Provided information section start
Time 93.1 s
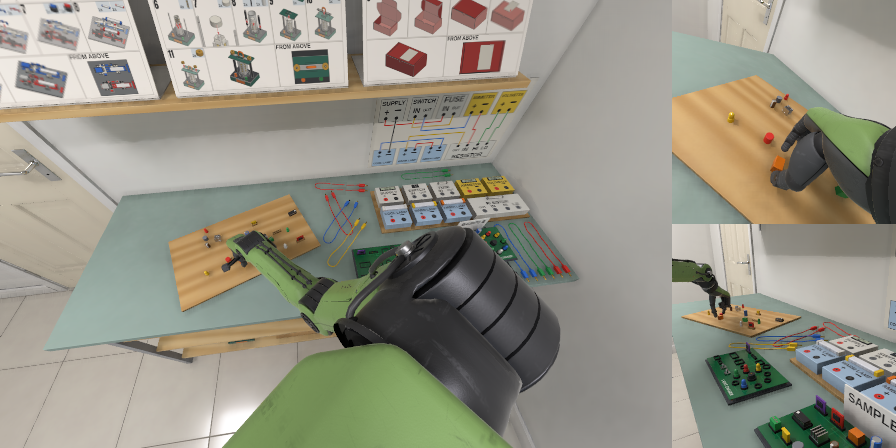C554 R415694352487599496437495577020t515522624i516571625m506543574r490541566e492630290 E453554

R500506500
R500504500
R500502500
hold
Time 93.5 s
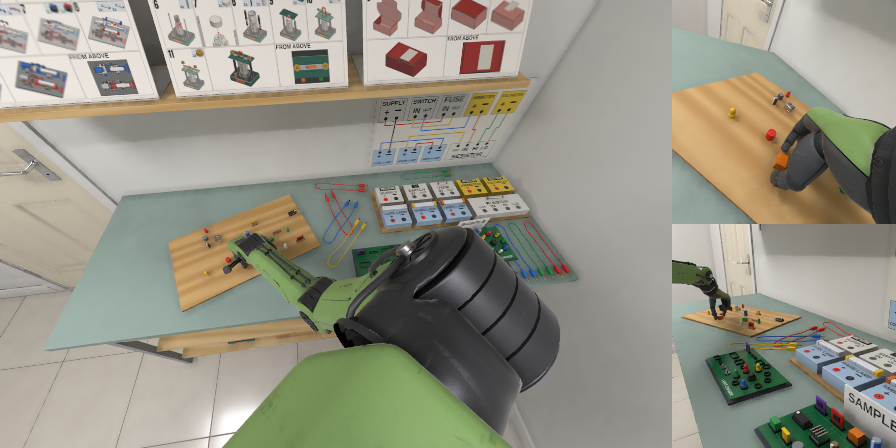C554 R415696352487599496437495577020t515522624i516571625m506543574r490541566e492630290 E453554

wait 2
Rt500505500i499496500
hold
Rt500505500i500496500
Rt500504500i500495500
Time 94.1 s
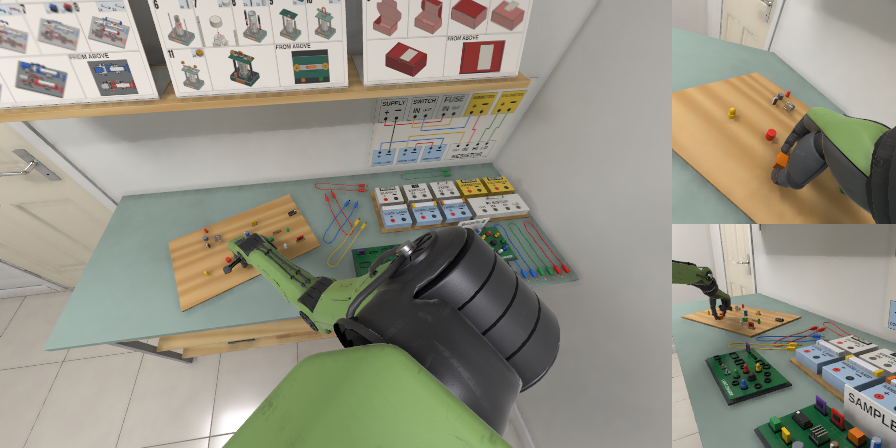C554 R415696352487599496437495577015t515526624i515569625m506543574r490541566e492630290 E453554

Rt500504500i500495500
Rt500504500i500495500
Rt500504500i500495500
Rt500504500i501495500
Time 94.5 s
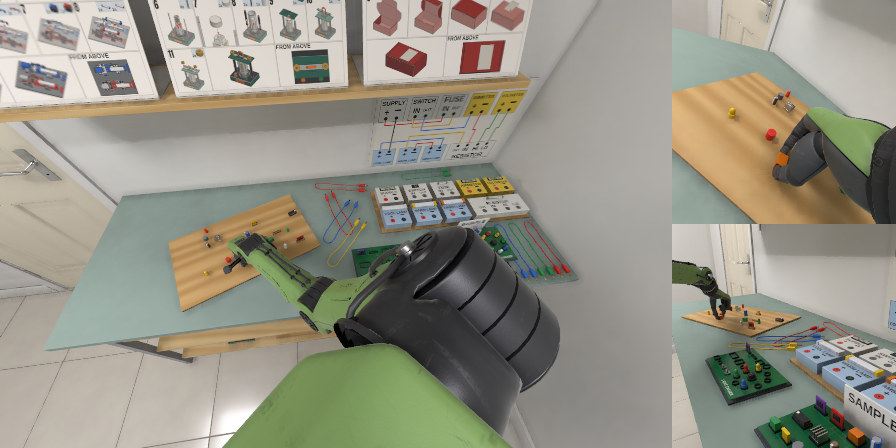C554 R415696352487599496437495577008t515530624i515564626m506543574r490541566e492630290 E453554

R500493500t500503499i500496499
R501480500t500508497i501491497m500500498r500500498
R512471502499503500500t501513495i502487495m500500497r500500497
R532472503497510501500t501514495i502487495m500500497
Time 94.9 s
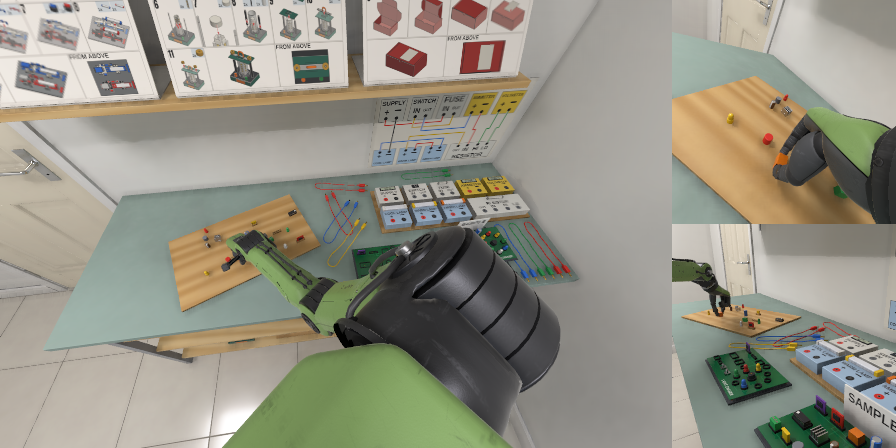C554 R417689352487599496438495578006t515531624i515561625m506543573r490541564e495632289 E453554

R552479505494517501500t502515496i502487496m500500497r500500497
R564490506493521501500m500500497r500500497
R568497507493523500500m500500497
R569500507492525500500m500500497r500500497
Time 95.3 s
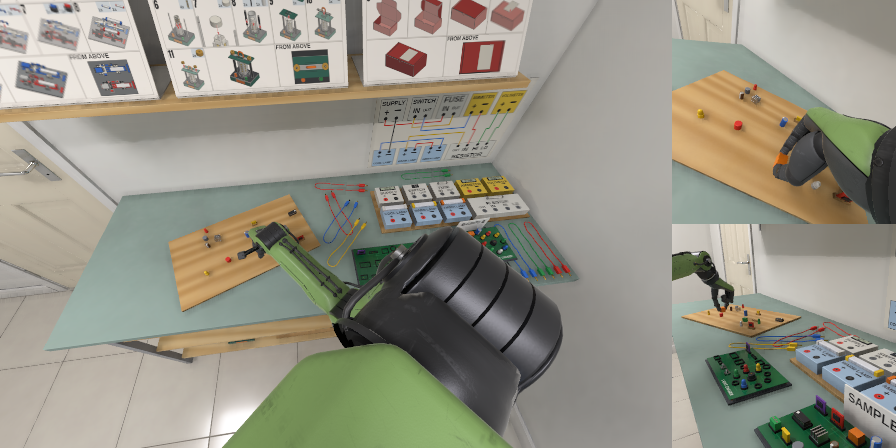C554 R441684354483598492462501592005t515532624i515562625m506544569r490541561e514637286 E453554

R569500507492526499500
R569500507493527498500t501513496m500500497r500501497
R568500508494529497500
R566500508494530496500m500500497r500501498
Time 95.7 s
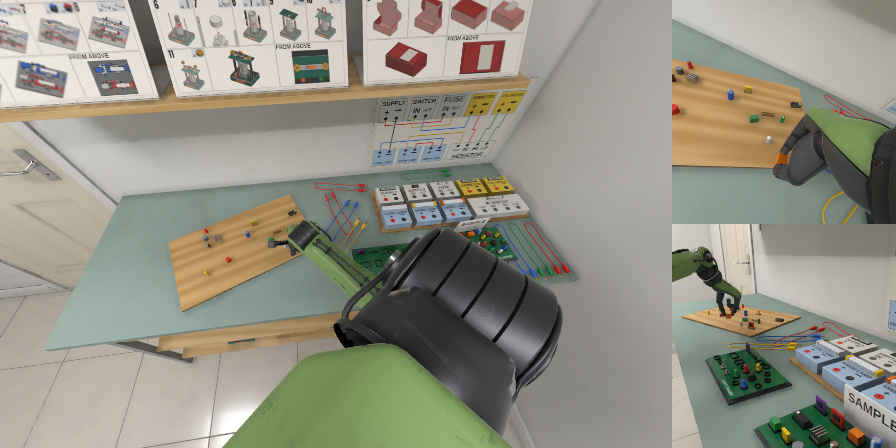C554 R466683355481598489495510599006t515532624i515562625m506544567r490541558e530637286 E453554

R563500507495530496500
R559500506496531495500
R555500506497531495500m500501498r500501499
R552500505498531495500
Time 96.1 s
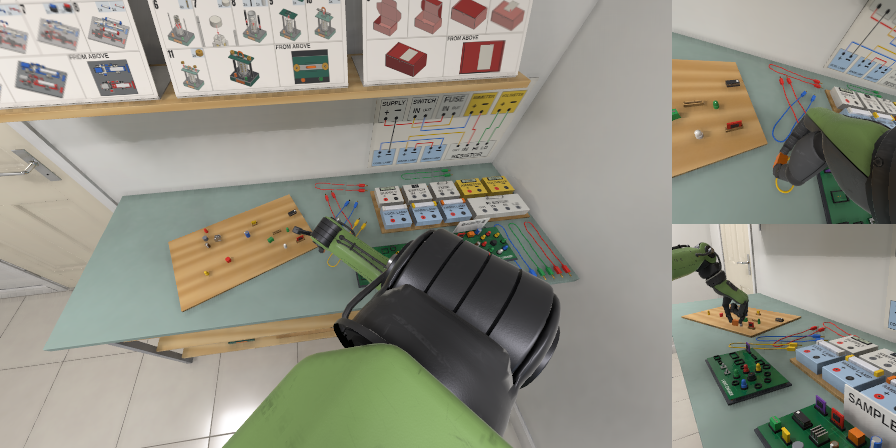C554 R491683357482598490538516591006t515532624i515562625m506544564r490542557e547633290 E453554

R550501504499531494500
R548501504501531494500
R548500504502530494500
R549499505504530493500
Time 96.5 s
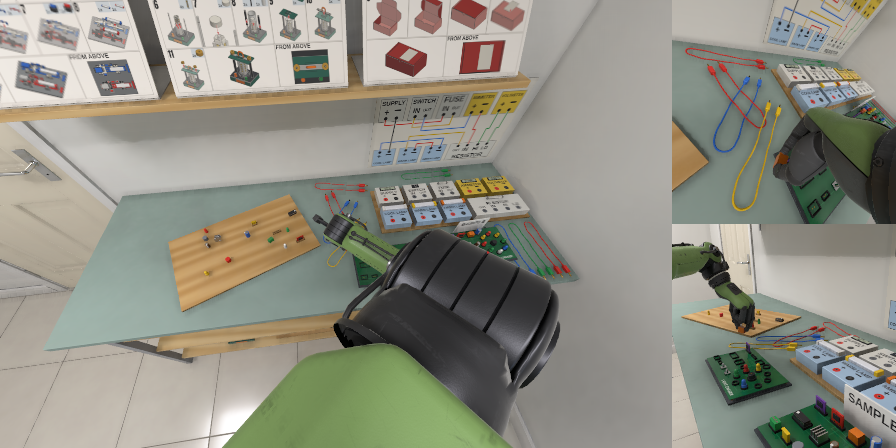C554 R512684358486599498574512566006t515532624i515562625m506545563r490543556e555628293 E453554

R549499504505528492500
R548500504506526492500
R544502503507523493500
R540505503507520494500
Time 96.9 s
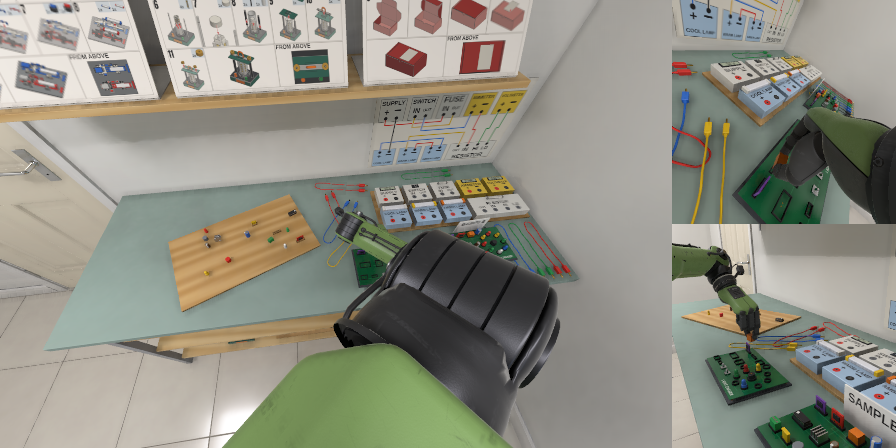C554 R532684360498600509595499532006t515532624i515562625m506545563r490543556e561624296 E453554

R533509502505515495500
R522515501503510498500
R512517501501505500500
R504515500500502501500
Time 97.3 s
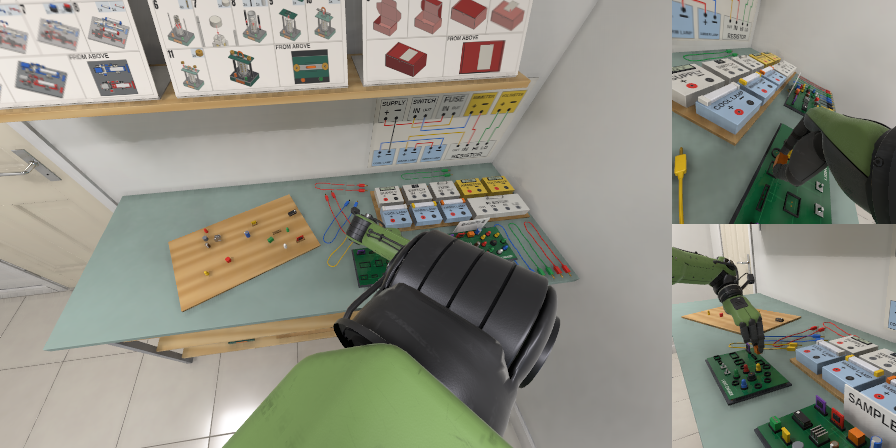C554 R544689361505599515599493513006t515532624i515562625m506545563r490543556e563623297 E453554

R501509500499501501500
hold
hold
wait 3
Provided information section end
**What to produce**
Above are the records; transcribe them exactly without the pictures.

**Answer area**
Time 93.1 s
C554 R415694352487599496437495577020t515522624i516571625m506543574r490541566e492630290 E453554

R500506500
R500504500
R500502500
hold
Time 93.5 s
C554 R415696352487599496437495577020t515522624i516571625m506543574r490541566e492630290 E453554

wait 2
Rt500505500i499496500
hold
Rt500505500i500496500
Rt500504500i500495500
Time 94.1 s
C554 R415696352487599496437495577015t515526624i515569625m506543574r490541566e492630290 E453554

Rt500504500i500495500
Rt500504500i500495500
Rt500504500i500495500
Rt500504500i501495500
Time 94.5 s
C554 R415696352487599496437495577008t515530624i515564626m506543574r490541566e492630290 E453554

R500493500t500503499i500496499
R501480500t500508497i501491497m500500498r500500498
R512471502499503500500t501513495i502487495m500500497r500500497
R532472503497510501500t501514495i502487495m500500497
Time 94.9 s
C554 R417689352487599496438495578006t515531624i515561625m506543573r490541564e495632289 E453554

R552479505494517501500t502515496i502487496m500500497r500500497
R564490506493521501500m500500497r500500497
R568497507493523500500m500500497
R569500507492525500500m500500497r500500497
Time 95.3 s
C554 R441684354483598492462501592005t515532624i515562625m506544569r490541561e514637286 E453554

R569500507492526499500
R569500507493527498500t501513496m500500497r500501497
R568500508494529497500
R566500508494530496500m500500497r500501498
Time 95.7 s
C554 R466683355481598489495510599006t515532624i515562625m506544567r490541558e530637286 E453554

R563500507495530496500
R559500506496531495500
R555500506497531495500m500501498r500501499
R552500505498531495500
Time 96.1 s
C554 R491683357482598490538516591006t515532624i515562625m506544564r490542557e547633290 E453554

R550501504499531494500
R548501504501531494500
R548500504502530494500
R549499505504530493500
Time 96.5 s
C554 R512684358486599498574512566006t515532624i515562625m506545563r490543556e555628293 E453554

R549499504505528492500
R548500504506526492500
R544502503507523493500
R540505503507520494500
Time 96.9 s
C554 R532684360498600509595499532006t515532624i515562625m506545563r490543556e561624296 E453554

R533509502505515495500
R522515501503510498500
R512517501501505500500
R504515500500502501500
Time 97.3 s
C554 R544689361505599515599493513006t515532624i515562625m506545563r490543556e563623297 E453554

R501509500499501501500
hold
hold
wait 3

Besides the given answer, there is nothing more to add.